If our objectives were no more ambitious than kids scoring better on math standardized tests, we would teach every student to program computers, preferably in a Logo-like environment. Programming is an excellent context for empowering mathematical experiences.

It’s hard to find a fifth grade classroom without a chart on the wall identifying the X types of angles ignoring the fact that very few children have any actual experience with angle. A few hours of programming a Logo turtle provides learners of any age with more angle fluency and understanding than years of formal instruction. Once kids experience turning the turtle to achieve their objective, you can “hang” the vocabulary onto the experience with great efficacy. Otherwise, you can teach them and teach them and teach them, but they may never stay taught.

I worked in a school where the fifth grade teacher had written, “learn numerator and denominator” on the whiteboard so long ago that it was now impossible to erase. You would have to chip the writing off with a razor or buy a new whiteboard to rid the classroom of that “math” reminder. Nine months into the school year I lost my patience and announced, “I will take out to lunch any kid who writes a program in MicroWorlds (a multimedia version of Logo, now online as Lynx) that draws any fraction as parts of a circle.” One little girl asked if they could work together, as always I replied, “yes.” The next day, three girls showed me the Logo program they created to take any fraction and create a graphic representation of it as parts of a circle.

What really irritates me is the pervasive myth that project-based learning is inefficient or a reward for surviving the drudgery of instruction. This could not be more wrong. Nearly a school year, perhaps more, had been wasted trying to get kids to memorize if numerator or denominator were the top or bottom numbers in a fraction. For what?

Spending a few hours writing a dozen line Logo program demonstrates a much greater understanding of fractions, plus division, radius, circumference, percent, variable,Euclidean geometry, order of operations, debugging, and a host of other concepts than forcing kids to “learn” two words. If students flipped a coin, they would have answered correctly more often! While programming the computer to draw fractions, the students committed the terms, numerator and denominator, to the computer’s memory while they used those terms as variable inputs to their procedures. More was learned more deeply in less time through this simple programming project. This is but one of countless examples of the limits of instruction.

I once observed a teacher at an elite private school present a breathless 43-minute lecture on absolute value to a room full of barely conscious sixth graders. After class, I asked the teacher, “Where would you use absolute value?” She thought hard for a moment, shrugged, and replied, “perhaps in seventh grade.” She was absolutely correct. There is no use for absolute value when relegated to paper and pencil. However, if you are trying to program a robot to navigate unfamiliar terrain or land your video game spaceship on a planet, absolute value comes in pretty handy.
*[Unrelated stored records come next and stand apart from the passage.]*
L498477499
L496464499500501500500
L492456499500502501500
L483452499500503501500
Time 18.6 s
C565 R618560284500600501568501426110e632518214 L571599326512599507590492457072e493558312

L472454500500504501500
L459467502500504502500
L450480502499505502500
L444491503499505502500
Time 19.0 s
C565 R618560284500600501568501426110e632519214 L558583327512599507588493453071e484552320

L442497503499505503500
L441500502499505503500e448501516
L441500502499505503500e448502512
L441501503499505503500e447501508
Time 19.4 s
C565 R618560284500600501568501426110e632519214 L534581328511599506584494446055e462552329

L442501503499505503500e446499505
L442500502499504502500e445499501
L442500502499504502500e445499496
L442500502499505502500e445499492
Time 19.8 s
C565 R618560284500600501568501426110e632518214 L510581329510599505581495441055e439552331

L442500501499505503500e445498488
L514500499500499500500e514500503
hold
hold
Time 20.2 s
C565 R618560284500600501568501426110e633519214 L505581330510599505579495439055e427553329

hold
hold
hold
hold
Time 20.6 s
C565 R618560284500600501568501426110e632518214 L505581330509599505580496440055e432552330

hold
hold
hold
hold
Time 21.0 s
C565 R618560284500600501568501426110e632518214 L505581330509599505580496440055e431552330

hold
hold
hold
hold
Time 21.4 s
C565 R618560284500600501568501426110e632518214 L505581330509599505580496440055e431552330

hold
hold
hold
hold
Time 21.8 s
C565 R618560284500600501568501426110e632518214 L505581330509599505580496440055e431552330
…which brings us back to today

School is the only place where anything is ever equal to anything else. Scientists, mathematicians, engineers – hell, even musicians, carpenters, artists, or philosophers trade in inequality except in the rarest of circumstances. One is typically off by a little, within range, or close enough. Inequality is one of the most powerful ideas of science and mathematics, yet students are again subjected to a denatured paper and pencil context.
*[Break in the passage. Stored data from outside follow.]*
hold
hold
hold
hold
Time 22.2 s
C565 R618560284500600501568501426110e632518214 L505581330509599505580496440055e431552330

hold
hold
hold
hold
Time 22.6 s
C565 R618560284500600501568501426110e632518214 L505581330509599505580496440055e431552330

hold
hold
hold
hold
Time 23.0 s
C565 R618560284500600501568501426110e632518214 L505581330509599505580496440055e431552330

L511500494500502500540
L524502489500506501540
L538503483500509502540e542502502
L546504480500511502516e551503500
I have literally encountered teachers who while trying to determine whether they should use > or < in a computer program they’re writing to control a robot they’re inventing scrunch up their faces and try to remember if the “crocodile’s mouth is this way or that way.” That’s right, mathematical inequality is frequently taught via a Mnemonic device of remembering which way a crocodile’s head is pointing. When you program computers, that crocodile is pointed at your ass. The evaluation of inequality is critical to any logical programming.

In today’s class, I showed the kids how to determine a numerical value for the ambient light detected in a room. We spoke briefly(1) about reaching consensus for a sensor value to serve as a threshold and whether darkness would be numerically above or below that threshold. The kids then constructed their own program to check light levels and illuminate their micro:bit, or even display an animation of fireworks, when the room was darkened.

So, that’s why I was overjoyed when a fourth grader faced with his invention not working debugged his own program on-the-fly and exclaimed, “Oh, I know what’s wrong! It’s not greater than, it’s less than!”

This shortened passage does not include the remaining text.